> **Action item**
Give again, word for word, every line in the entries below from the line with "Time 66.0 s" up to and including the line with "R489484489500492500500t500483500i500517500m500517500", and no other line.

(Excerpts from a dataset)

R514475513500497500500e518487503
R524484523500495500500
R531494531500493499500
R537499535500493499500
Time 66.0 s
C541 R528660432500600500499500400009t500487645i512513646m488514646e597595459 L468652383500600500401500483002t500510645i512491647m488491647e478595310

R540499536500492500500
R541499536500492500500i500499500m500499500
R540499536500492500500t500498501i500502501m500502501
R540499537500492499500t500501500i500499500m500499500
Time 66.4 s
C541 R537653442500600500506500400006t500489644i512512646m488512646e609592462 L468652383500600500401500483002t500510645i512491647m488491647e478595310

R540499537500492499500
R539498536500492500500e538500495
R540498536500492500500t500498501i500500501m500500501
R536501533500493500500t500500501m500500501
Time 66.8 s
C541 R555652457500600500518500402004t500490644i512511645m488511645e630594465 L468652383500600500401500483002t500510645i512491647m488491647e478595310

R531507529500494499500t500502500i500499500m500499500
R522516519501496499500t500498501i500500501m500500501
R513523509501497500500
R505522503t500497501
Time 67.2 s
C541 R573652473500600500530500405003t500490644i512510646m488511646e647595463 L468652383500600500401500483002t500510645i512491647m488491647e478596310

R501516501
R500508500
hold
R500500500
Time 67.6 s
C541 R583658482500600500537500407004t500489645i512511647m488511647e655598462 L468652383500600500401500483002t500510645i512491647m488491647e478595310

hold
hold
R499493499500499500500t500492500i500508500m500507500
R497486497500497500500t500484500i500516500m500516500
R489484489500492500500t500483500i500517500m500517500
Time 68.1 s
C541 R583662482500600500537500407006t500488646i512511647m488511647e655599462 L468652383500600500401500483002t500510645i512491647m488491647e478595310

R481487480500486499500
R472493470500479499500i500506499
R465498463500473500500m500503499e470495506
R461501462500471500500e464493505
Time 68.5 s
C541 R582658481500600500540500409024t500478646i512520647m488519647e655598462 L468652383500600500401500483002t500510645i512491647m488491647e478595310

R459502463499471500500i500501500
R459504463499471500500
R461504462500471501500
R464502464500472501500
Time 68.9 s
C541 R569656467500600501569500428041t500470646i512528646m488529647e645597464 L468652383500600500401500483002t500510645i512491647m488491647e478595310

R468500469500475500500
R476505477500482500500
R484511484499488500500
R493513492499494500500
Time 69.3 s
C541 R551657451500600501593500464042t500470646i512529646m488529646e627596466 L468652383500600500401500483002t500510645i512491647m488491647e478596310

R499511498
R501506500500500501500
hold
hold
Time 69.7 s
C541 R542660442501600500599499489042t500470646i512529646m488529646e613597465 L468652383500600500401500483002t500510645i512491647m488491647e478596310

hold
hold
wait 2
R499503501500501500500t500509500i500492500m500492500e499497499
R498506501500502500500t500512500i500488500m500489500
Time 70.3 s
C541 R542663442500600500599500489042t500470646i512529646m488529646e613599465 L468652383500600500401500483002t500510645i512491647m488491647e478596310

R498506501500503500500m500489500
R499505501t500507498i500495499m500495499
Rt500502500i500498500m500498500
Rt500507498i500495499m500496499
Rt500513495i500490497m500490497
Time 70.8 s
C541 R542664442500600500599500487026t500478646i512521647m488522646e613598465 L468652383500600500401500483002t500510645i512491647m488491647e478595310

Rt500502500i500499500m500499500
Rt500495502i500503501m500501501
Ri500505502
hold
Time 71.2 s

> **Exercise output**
Time 66.0 s
C541 R528660432500600500499500400009t500487645i512513646m488514646e597595459 L468652383500600500401500483002t500510645i512491647m488491647e478595310

R540499536500492500500
R541499536500492500500i500499500m500499500
R540499536500492500500t500498501i500502501m500502501
R540499537500492499500t500501500i500499500m500499500
Time 66.4 s
C541 R537653442500600500506500400006t500489644i512512646m488512646e609592462 L468652383500600500401500483002t500510645i512491647m488491647e478595310

R540499537500492499500
R539498536500492500500e538500495
R540498536500492500500t500498501i500500501m500500501
R536501533500493500500t500500501m500500501
Time 66.8 s
C541 R555652457500600500518500402004t500490644i512511645m488511645e630594465 L468652383500600500401500483002t500510645i512491647m488491647e478595310

R531507529500494499500t500502500i500499500m500499500
R522516519501496499500t500498501i500500501m500500501
R513523509501497500500
R505522503t500497501
Time 67.2 s
C541 R573652473500600500530500405003t500490644i512510646m488511646e647595463 L468652383500600500401500483002t500510645i512491647m488491647e478596310

R501516501
R500508500
hold
R500500500
Time 67.6 s
C541 R583658482500600500537500407004t500489645i512511647m488511647e655598462 L468652383500600500401500483002t500510645i512491647m488491647e478595310

hold
hold
R499493499500499500500t500492500i500508500m500507500
R497486497500497500500t500484500i500516500m500516500
R489484489500492500500t500483500i500517500m500517500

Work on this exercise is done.